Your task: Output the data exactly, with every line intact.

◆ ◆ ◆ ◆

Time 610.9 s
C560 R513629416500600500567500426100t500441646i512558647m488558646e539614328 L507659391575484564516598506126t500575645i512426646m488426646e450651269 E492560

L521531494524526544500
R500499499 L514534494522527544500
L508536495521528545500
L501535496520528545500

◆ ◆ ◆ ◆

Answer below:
Time 610.9 s
C560 R513629416500600500567500426100t500441646i512558647m488558646e539614328 L507659391575484564516598506126t500575645i512426646m488426646e450651269 E492560

L521531494524526544500
R500499499 L514534494522527544500
L508536495521528545500
L501535496520528545500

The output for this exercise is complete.